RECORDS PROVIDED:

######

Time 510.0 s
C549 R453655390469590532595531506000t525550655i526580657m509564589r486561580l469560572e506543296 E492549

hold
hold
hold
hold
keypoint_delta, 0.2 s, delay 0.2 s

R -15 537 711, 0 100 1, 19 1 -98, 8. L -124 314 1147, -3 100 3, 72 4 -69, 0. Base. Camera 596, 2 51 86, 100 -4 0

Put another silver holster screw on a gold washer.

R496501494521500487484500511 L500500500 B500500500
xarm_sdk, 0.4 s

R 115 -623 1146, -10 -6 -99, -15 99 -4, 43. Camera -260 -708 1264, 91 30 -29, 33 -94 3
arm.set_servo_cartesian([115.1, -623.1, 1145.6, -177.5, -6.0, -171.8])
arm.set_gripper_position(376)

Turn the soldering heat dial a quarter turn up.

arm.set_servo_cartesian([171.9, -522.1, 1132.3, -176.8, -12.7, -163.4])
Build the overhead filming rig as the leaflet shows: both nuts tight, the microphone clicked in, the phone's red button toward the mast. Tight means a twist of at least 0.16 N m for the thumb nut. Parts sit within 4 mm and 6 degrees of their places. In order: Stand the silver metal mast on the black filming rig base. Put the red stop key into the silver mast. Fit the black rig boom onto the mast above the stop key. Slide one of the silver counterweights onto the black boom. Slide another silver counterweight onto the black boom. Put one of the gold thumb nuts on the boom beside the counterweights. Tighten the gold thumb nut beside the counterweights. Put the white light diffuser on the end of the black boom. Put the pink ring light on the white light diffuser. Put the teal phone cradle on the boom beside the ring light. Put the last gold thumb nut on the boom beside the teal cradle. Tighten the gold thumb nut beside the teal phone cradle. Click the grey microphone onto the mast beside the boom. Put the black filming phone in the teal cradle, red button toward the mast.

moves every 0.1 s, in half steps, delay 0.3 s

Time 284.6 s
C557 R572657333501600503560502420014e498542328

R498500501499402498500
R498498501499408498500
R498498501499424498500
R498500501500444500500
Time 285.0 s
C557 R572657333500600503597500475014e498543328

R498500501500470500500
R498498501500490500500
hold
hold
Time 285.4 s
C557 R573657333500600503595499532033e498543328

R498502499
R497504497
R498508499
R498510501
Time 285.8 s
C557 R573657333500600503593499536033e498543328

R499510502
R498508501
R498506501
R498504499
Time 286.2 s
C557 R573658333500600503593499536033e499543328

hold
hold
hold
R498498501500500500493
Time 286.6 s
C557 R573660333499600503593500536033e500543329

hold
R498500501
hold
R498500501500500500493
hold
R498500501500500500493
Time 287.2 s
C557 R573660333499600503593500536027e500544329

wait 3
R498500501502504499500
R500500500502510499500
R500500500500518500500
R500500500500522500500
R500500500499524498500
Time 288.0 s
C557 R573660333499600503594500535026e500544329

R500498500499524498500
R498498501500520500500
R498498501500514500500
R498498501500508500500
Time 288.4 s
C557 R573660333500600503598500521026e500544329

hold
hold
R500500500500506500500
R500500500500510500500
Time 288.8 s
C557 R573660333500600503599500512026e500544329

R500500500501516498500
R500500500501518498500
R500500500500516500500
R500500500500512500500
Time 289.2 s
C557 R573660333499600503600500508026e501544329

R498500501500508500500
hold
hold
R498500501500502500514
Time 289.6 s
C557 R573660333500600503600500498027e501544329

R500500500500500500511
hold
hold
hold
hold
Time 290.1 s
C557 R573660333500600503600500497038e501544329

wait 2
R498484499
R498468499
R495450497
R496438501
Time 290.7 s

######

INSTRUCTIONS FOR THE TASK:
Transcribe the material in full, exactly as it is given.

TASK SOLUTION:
Time 510.0 s
C549 R453655390469590532595531506000t525550655i526580657m509564589r486561580l469560572e506543296 E492549

hold
hold
hold
hold
keypoint_delta, 0.2 s, delay 0.2 s

R -15 537 711, 0 100 1, 19 1 -98, 8. L -124 314 1147, -3 100 3, 72 4 -69, 0. Base. Camera 596, 2 51 86, 100 -4 0

Put another silver holster screw on a gold washer.

R496501494521500487484500511 L500500500 B500500500
xarm_sdk, 0.4 s

R 115 -623 1146, -10 -6 -99, -15 99 -4, 43. Camera -260 -708 1264, 91 30 -29, 33 -94 3
arm.set_servo_cartesian([115.1, -623.1, 1145.6, -177.5, -6.0, -171.8])
arm.set_gripper_position(376)

Turn the soldering heat dial a quarter turn up.

arm.set_servo_cartesian([171.9, -522.1, 1132.3, -176.8, -12.7, -163.4])
Build the overhead filming rig as the leaflet shows: both nuts tight, the microphone clicked in, the phone's red button toward the mast. Tight means a twist of at least 0.16 N m for the thumb nut. Parts sit within 4 mm and 6 degrees of their places. In order: Stand the silver metal mast on the black filming rig base. Put the red stop key into the silver mast. Fit the black rig boom onto the mast above the stop key. Slide one of the silver counterweights onto the black boom. Slide another silver counterweight onto the black boom. Put one of the gold thumb nuts on the boom beside the counterweights. Tighten the gold thumb nut beside the counterweights. Put the white light diffuser on the end of the black boom. Put the pink ring light on the white light diffuser. Put the teal phone cradle on the boom beside the ring light. Put the last gold thumb nut on the boom beside the teal cradle. Tighten the gold thumb nut beside the teal phone cradle. Click the grey microphone onto the mast beside the boom. Put the black filming phone in the teal cradle, red button toward the mast.

moves every 0.1 s, in half steps, delay 0.3 s

Time 284.6 s
C557 R572657333501600503560502420014e498542328

R498500501499402498500
R498498501499408498500
R498498501499424498500
R498500501500444500500
Time 285.0 s
C557 R572657333500600503597500475014e498543328

R498500501500470500500
R498498501500490500500
hold
hold
Time 285.4 s
C557 R573657333500600503595499532033e498543328

R498502499
R497504497
R498508499
R498510501
Time 285.8 s
C557 R573657333500600503593499536033e498543328

R499510502
R498508501
R498506501
R498504499
Time 286.2 s
C557 R573658333500600503593499536033e499543328

hold
hold
hold
R498498501500500500493
Time 286.6 s
C557 R573660333499600503593500536033e500543329

hold
R498500501
hold
R498500501500500500493
hold
R498500501500500500493
Time 287.2 s
C557 R573660333499600503593500536027e500544329

wait 3
R498500501502504499500
R500500500502510499500
R500500500500518500500
R500500500500522500500
R500500500499524498500
Time 288.0 s
C557 R573660333499600503594500535026e500544329

R500498500499524498500
R498498501500520500500
R498498501500514500500
R498498501500508500500
Time 288.4 s
C557 R573660333500600503598500521026e500544329

hold
hold
R500500500500506500500
R500500500500510500500
Time 288.8 s
C557 R573660333500600503599500512026e500544329

R500500500501516498500
R500500500501518498500
R500500500500516500500
R500500500500512500500
Time 289.2 s
C557 R573660333499600503600500508026e501544329

R498500501500508500500
hold
hold
R498500501500502500514
Time 289.6 s
C557 R573660333500600503600500498027e501544329

R500500500500500500511
hold
hold
hold
hold
Time 290.1 s
C557 R573660333500600503600500497038e501544329

wait 2
R498484499
R498468499
R495450497
R496438501
Time 290.7 s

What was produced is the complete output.